Mientras no se encuentra en sí mismo y en lo que persigue, el hombre no puede sentirse viejo.
La edad puede filtrarse unas en otras y a veces da mal resultado; un niño sabio es pavoroso.
Los primeros cuarenta años de vida nos dan el texto; los treinta siguientes, el comentario.
La juventud es petulante y la vejez es humilde; sin embargo, veinte años los tiene cualquiera, y lo difícil es tener más de cien.
Nunca debe uno fiarse de una mujer que le dice a uno su verdadera edad. Una mujer capaz de decir eso, es capaz de decirlo todo.

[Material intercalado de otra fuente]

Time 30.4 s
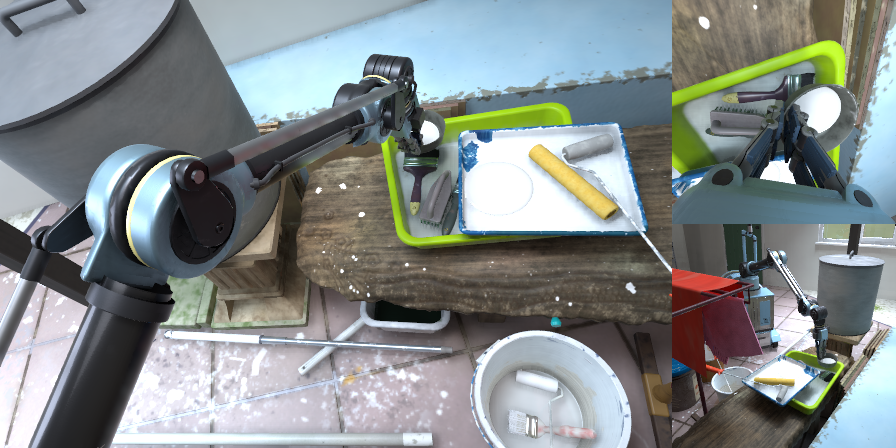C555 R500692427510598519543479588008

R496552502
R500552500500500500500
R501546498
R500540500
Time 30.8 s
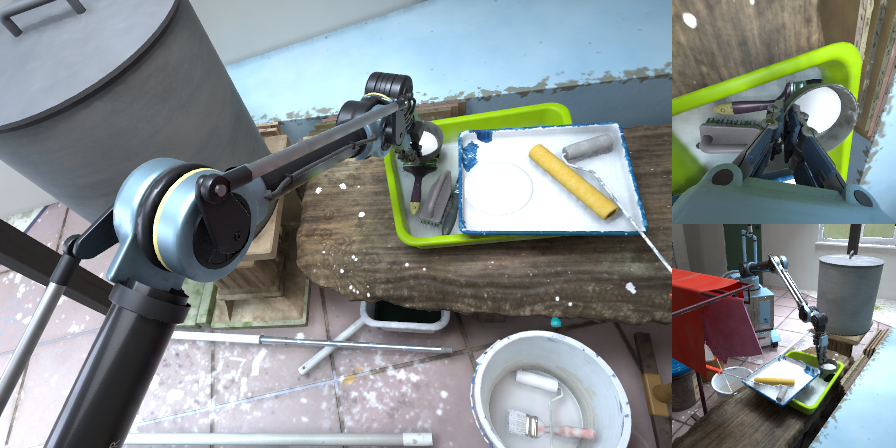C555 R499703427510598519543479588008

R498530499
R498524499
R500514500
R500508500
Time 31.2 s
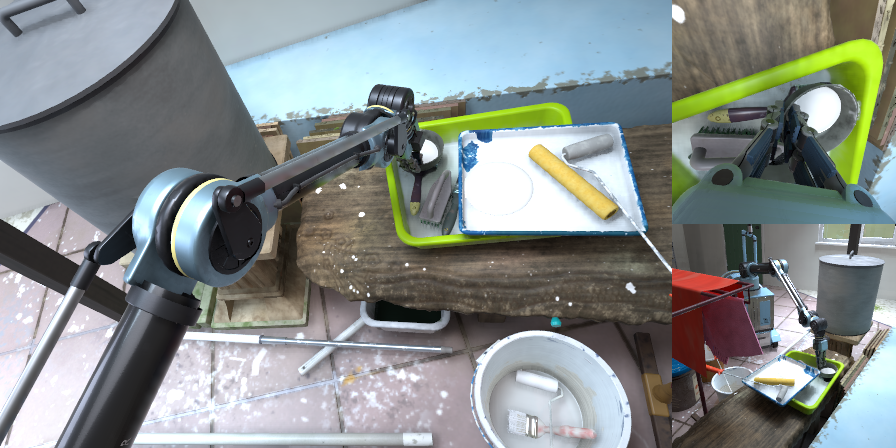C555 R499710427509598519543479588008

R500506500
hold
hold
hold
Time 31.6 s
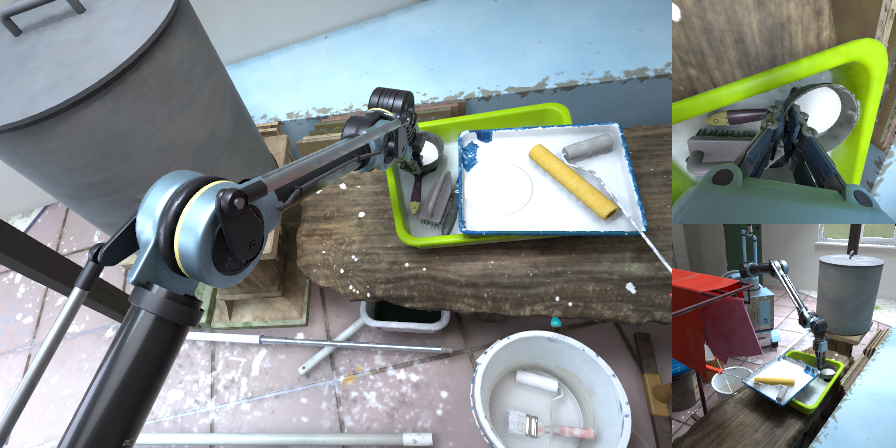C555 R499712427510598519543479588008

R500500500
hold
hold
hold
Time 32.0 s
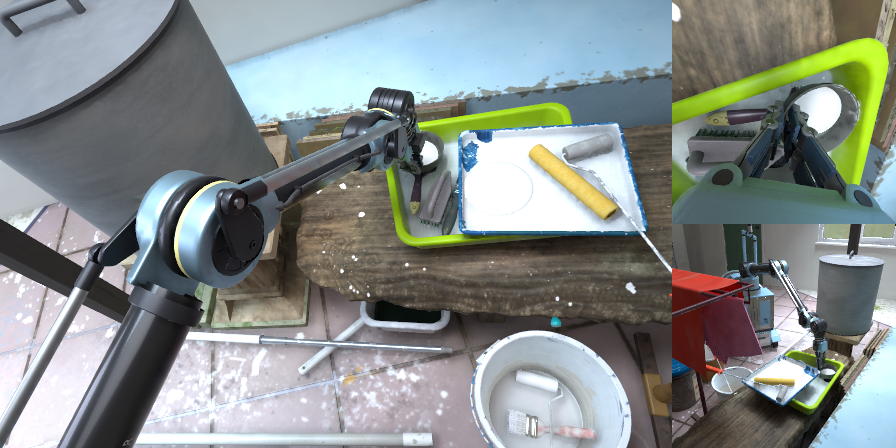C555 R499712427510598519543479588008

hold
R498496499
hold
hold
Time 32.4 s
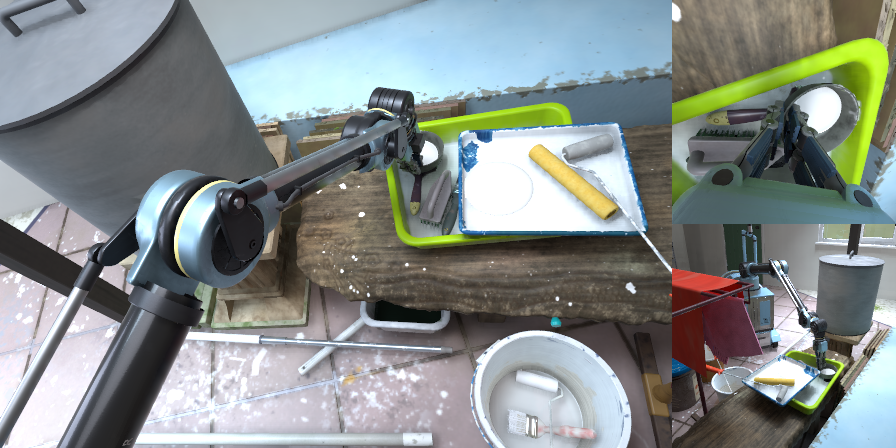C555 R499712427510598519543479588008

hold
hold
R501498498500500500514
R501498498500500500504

A los veinte años un hombre es un pavor real; a los treinta, un león; a los cuarenta, un camello, a los cincuenta, una serpiente; a los sesenta, un mono, y a los ochenta nada.

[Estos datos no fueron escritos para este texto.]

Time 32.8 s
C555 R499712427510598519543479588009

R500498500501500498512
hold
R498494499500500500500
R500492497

El hombre a los veinte años no cree en la mujer, no tiene corazón; y el que sigue creyendo en ella a los cuarenta, no tiene entendimiento.
La infancia esa ignorante; la mocedad, ligera de cascos, la juventud, temeraria, y la vejez, malhumorada.
Ninguno es tan viejo que no pueda vivir un año, ni tan mozo que hoy no pudiese morir.